RIAMCO

Rhode Island Archival and Manuscript Collections Online

For Participating Institutions

Jane L. Keddy papers (Ms.2007.028)

Brown University Library

Box A
Brown University
Providence, RI 02912
Tel: 401-863-2146


Scope & content

The Jane Keddy papers are divided into correspondence, research files, index cards, text of the Champlain book, and illustrations for the Champlain book. The correspondence is mostly professional. In her capacity as owner and editor of Parameter Press, there are editor to author exchanges. In her capacity as a researcher, there are requests for photocopies of chapters relevant to Champlain, 17th century Canadian history and the settlement of New France, assurances of copyright protection, and exchanges with park officials on touring the areas Champlain explored. There is also a large folder of rejection letters from potential publishers of the Champlain book. The few personal items include one postcard of condolence on the death of her husband in 1992 and letters to the editor. One letter to the editor, sent to William Safire, gives her views on feminism and proper forms of address for married women. Her correspondence reveals both a personal and a professional interest in theology with entire folders devoted to exchanges with Edward Schillebeeckx (1914- ), the Belgian theologian of the Dominican order known as a Thomist and reformer, and Reijer Hooykaas (1906-1994), a professor of the history of science at the University of Utrecht interested in the interface between science and religion, as well as other less well known theologians.

While the research files contain information on hypothermia, lapis lazuli, sun spots, rocks, geologic eras, and safe drinking water, they primarily concern Champlain and Keddy's research on him, his exploits, and his life. Handbooks from museums and parks rest alongside photocopies of chapters from Pirenne, Roelker, Armstrong and many others in both French and English.
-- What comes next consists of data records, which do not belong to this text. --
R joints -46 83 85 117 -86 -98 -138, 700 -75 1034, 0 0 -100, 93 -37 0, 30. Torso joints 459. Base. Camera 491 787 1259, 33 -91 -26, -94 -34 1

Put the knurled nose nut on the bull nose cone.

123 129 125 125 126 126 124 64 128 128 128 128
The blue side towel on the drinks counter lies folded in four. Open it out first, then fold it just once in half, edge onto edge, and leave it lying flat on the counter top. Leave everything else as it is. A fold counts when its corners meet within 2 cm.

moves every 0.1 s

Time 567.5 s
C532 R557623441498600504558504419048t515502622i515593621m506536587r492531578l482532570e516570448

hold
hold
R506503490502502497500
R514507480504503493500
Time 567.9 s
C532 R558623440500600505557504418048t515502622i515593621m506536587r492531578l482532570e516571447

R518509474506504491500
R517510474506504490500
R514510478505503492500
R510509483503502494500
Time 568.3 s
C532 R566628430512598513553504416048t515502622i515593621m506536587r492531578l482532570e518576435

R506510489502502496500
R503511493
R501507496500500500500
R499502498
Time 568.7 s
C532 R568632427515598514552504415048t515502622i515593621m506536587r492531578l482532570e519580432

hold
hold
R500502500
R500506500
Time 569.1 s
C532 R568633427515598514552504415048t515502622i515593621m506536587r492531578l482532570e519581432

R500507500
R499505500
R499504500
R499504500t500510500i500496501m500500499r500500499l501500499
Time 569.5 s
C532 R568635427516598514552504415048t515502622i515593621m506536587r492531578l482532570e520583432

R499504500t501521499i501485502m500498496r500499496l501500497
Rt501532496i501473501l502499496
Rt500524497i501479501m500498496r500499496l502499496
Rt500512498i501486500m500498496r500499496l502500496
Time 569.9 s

The collection also includes fourteen boxes of index cards, each one labeled with the contents. Glued to the top of each box was the typed note: "Please do not drop: To put the cards all together again will take a person who knows 4 languages and several Indian dialects and who has a passion for the alphabet!!!"
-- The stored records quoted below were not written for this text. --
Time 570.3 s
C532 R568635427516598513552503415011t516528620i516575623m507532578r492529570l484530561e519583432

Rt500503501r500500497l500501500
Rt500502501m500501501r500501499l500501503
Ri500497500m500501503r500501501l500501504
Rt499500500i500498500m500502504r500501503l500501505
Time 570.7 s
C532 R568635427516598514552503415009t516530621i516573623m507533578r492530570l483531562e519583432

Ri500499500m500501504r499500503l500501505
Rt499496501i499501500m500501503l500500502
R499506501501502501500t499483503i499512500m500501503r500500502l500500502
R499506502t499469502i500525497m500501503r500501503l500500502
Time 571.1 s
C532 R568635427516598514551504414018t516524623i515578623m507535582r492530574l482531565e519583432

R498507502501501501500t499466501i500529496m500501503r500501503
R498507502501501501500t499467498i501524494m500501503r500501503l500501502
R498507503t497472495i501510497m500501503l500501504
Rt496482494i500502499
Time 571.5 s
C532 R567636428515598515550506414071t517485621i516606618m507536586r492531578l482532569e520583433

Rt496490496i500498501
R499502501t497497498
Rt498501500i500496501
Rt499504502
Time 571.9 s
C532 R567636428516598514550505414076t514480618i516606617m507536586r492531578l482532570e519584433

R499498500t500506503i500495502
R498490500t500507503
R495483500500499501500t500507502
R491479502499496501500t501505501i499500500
The collection also consists of chapters of Keddy's biography of Champlain. Almost all the chapters have extant drafts and as many as four versions. Each version is carefully annotated not only with changes in text but with editorial mark-ups for the printer. Keddy changed her mind about how many chapters there were to be. Chapter two began as chapter two and three so many of the versions are numbered incorrectly or have been renumbered in the green ink Keddy used for her editorial markings. There are nineteen chapters of text, appendices and introductory material. Of particular note is the appendix devoted to a comparison of the three known manuscripts of Champlain's Brief Discours held by the John Carter Brown Library, the Archivio di Stato di Torino and the Biblioteca Universitaria di Bologna. The chapters are followed by twenty-three folders of illustrations, maps, and captions. The collection does not include a final, clean, unannotated copy of the book.